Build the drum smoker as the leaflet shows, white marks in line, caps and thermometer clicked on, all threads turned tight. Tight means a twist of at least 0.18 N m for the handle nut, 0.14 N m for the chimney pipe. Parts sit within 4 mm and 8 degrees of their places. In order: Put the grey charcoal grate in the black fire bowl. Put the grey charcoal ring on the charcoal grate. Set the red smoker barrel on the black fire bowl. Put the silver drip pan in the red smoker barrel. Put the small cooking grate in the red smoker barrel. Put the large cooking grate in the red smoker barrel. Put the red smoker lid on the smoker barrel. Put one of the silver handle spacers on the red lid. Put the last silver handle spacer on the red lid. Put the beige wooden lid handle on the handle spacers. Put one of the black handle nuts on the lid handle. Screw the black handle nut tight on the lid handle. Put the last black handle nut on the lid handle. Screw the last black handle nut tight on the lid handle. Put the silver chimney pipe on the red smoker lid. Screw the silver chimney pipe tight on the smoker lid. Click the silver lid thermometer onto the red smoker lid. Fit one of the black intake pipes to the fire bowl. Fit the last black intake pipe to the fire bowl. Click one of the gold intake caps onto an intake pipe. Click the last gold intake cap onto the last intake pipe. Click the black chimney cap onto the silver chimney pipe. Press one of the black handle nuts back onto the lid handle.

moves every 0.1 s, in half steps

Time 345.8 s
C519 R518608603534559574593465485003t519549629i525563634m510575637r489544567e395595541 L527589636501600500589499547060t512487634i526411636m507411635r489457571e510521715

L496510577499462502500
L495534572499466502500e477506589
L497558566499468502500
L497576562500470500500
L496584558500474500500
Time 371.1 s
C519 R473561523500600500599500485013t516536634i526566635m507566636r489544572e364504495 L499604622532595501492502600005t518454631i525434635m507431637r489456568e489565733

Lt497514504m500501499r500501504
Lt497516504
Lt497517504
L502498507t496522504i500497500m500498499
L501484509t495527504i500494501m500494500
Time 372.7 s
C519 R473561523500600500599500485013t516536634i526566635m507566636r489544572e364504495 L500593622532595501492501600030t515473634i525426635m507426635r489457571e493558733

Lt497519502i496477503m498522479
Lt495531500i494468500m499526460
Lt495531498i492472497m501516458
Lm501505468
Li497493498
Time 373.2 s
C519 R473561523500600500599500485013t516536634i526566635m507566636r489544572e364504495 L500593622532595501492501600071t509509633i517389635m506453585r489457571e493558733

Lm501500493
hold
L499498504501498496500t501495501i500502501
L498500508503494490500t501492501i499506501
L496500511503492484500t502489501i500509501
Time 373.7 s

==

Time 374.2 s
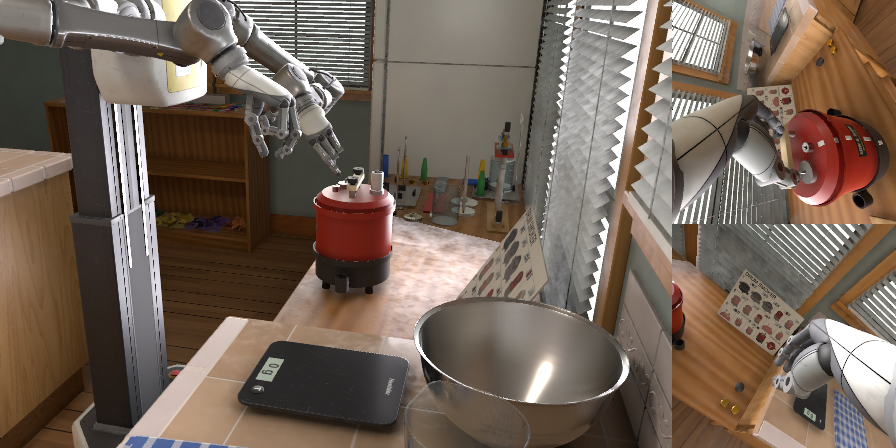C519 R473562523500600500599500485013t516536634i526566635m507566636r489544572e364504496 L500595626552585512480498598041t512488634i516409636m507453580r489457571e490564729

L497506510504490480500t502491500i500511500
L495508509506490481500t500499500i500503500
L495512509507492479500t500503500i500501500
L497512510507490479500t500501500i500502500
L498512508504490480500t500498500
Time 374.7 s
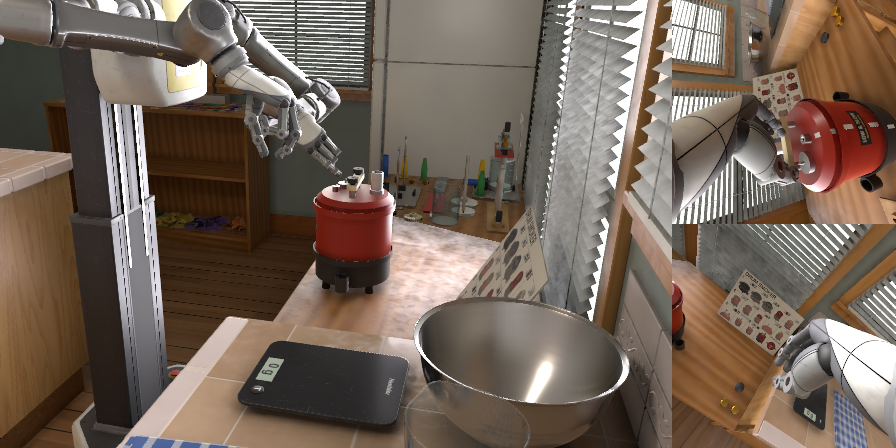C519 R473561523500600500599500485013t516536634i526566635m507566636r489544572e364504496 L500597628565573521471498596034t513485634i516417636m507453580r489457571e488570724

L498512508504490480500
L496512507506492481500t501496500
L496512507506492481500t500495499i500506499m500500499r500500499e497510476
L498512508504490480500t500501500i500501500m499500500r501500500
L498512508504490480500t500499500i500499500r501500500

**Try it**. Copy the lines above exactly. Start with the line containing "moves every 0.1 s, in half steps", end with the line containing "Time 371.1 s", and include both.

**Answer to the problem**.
moves every 0.1 s, in half steps

Time 345.8 s
C519 R518608603534559574593465485003t519549629i525563634m510575637r489544567e395595541 L527589636501600500589499547060t512487634i526411636m507411635r489457571e510521715

L496510577499462502500
L495534572499466502500e477506589
L497558566499468502500
L497576562500470500500
L496584558500474500500
Time 371.1 s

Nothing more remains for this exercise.